Further, in an embodiment of the present invention, voxel fusing is performed on all voxels in the hash table according to the non-rigid transformation parameter, including:

and compressing the voxels of the allocated space into a linear memory space and putting the linear memory space into a graphics processor for voxel fusion.

Further, in one embodiment of the present invention, the voxel fusion formula is:

w_k+1＝maX(maxWeight，w_k+1)

wherein TSDF is a truncated symbolic distance function, TSDF_k，TSDF_k+1TSDF values before and after fusion, PSDF is a symbol truncation distance function value under a real-time frame, PSDF is obtained according to a non-rigid transformation parameter, w_k，w_k+1Respectively, the weights before and after fusion, and maxWeight is the maximum upper limit of the weight.

Further, in one embodiment of the present invention, the vertex positions of the parameterized human model are driven by the human skeleton, and the calculation formula is as follows:

wherein the content of the first and second substances,for vertices v of a parameterized model of the human body_iA collection of bones with a driving action; alpha is alpha_i，jWeighting the driving action of the jth bone on the ith model vertex to represent the strength of the driving action of the bone on the vertex; t is_bjIs the motion deformation matrix, rot (T) of the jth bone itself_bj) Is the rotating part of the motion deformation matrix.

It should be noted that the above explanation of the embodiment of the high-resolution human body real-time dynamic reconstruction method based on the hash table is also applicable to the apparatus of the embodiment, and is not repeated here.

According to the high-resolution human body real-time dynamic reconstruction device based on the Hash table, which is provided by the embodiment of the invention, the human body is shot by using the depth camera to acquire the depth image, and the real-time dynamic three-dimensional reconstruction function of the human body is completed based on the depth image. The input information required by the method is very easy to collect, and the dynamic three-dimensional model of the human body can be obtained in real time. The method is accurate and robust in solving, simple and easy to implement, has real-time performance, is suitable for high-resolution requirements, has wide application prospect, and can be quickly realized on hardware systems such as a PC (personal computer) or a workstation.
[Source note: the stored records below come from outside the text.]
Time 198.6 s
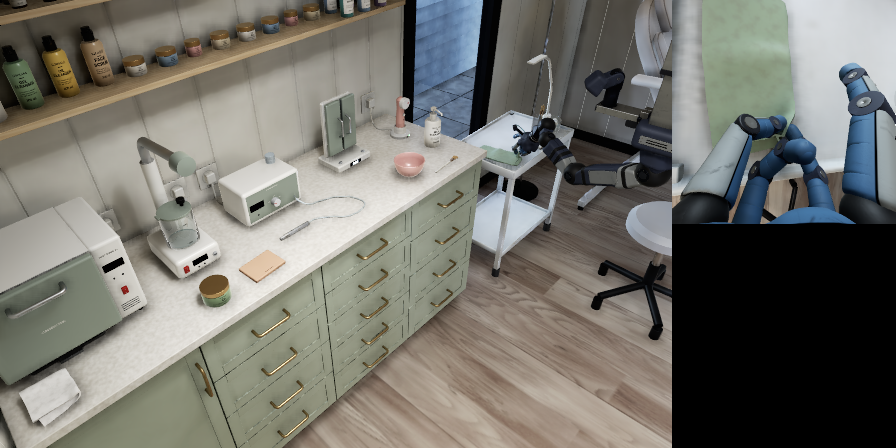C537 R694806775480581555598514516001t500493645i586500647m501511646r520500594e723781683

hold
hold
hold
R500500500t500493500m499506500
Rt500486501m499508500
Furthermore, the terms "first", "second" and "first" are used for descriptive purposes only and are not to be construed as indicating or implying relative importance or implicitly indicating the number of technical features indicated. Thus, a feature defined as "first" or "second" may explicitly or implicitly include at least one such feature. In the description of the present invention, "a plurality" means at least two, e.g., two, three, etc., unless specifically limited otherwise.
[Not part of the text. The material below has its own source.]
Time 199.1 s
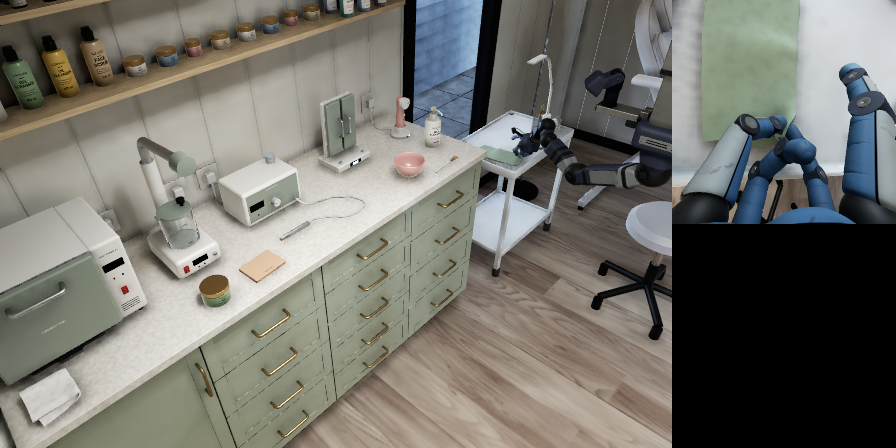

In the description herein, references to the description of the term "one embodiment," "some embodiments," "an example," "a specific example," or "some examples," etc., mean that a particular feature, structure, material, or characteristic described in connection with the embodiment or example is included in at least one embodiment or example of the invention. In this specification, the schematic representations of the terms used above are not necessarily intended to refer to the same embodiment or example. Furthermore, the particular features, structures, materials, or characteristics described may be combined in any suitable manner in any one or more embodiments or examples. Furthermore, various embodiments or examples and features of different embodiments or examples described in this specification can be combined and combined by one skilled in the art without contradiction.

Although embodiments of the present invention have been shown and described above, it is understood that the above embodiments are exemplary and should not be construed as limiting the present invention, and that variations, modifications, substitutions and alterations can be made to the above embodiments by those of ordinary skill in the art within the scope of the present invention.